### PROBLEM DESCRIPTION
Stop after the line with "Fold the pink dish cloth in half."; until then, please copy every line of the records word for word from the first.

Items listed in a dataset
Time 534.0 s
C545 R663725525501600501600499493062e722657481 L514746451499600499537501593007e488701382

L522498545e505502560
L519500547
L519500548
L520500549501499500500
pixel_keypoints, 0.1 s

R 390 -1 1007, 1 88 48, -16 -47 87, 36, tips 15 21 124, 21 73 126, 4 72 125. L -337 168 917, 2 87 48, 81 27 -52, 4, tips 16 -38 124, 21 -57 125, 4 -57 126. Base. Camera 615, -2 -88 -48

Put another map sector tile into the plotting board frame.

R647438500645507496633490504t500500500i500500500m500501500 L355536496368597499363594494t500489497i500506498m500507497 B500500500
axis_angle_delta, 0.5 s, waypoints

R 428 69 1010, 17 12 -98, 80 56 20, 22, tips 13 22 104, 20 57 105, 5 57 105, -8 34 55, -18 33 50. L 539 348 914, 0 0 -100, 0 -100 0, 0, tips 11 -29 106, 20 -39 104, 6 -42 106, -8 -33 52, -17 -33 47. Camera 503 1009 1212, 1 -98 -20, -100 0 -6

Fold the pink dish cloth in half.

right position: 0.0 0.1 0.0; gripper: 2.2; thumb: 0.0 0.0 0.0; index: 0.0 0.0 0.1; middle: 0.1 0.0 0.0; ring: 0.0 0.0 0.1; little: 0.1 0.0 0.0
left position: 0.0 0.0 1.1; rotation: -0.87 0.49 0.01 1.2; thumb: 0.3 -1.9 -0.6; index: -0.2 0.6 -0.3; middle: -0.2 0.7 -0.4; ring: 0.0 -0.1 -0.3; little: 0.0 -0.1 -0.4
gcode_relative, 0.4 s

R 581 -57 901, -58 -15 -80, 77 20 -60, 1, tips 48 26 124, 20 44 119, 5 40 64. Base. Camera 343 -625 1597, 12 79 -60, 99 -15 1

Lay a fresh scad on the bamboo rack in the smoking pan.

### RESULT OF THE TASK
Time 534.0 s
C545 R663725525501600501600499493062e722657481 L514746451499600499537501593007e488701382

L522498545e505502560
L519500547
L519500548
L520500549501499500500
pixel_keypoints, 0.1 s

R 390 -1 1007, 1 88 48, -16 -47 87, 36, tips 15 21 124, 21 73 126, 4 72 125. L -337 168 917, 2 87 48, 81 27 -52, 4, tips 16 -38 124, 21 -57 125, 4 -57 126. Base. Camera 615, -2 -88 -48

Put another map sector tile into the plotting board frame.

R647438500645507496633490504t500500500i500500500m500501500 L355536496368597499363594494t500489497i500506498m500507497 B500500500
axis_angle_delta, 0.5 s, waypoints

R 428 69 1010, 17 12 -98, 80 56 20, 22, tips 13 22 104, 20 57 105, 5 57 105, -8 34 55, -18 33 50. L 539 348 914, 0 0 -100, 0 -100 0, 0, tips 11 -29 106, 20 -39 104, 6 -42 106, -8 -33 52, -17 -33 47. Camera 503 1009 1212, 1 -98 -20, -100 0 -6

Fold the pink dish cloth in half.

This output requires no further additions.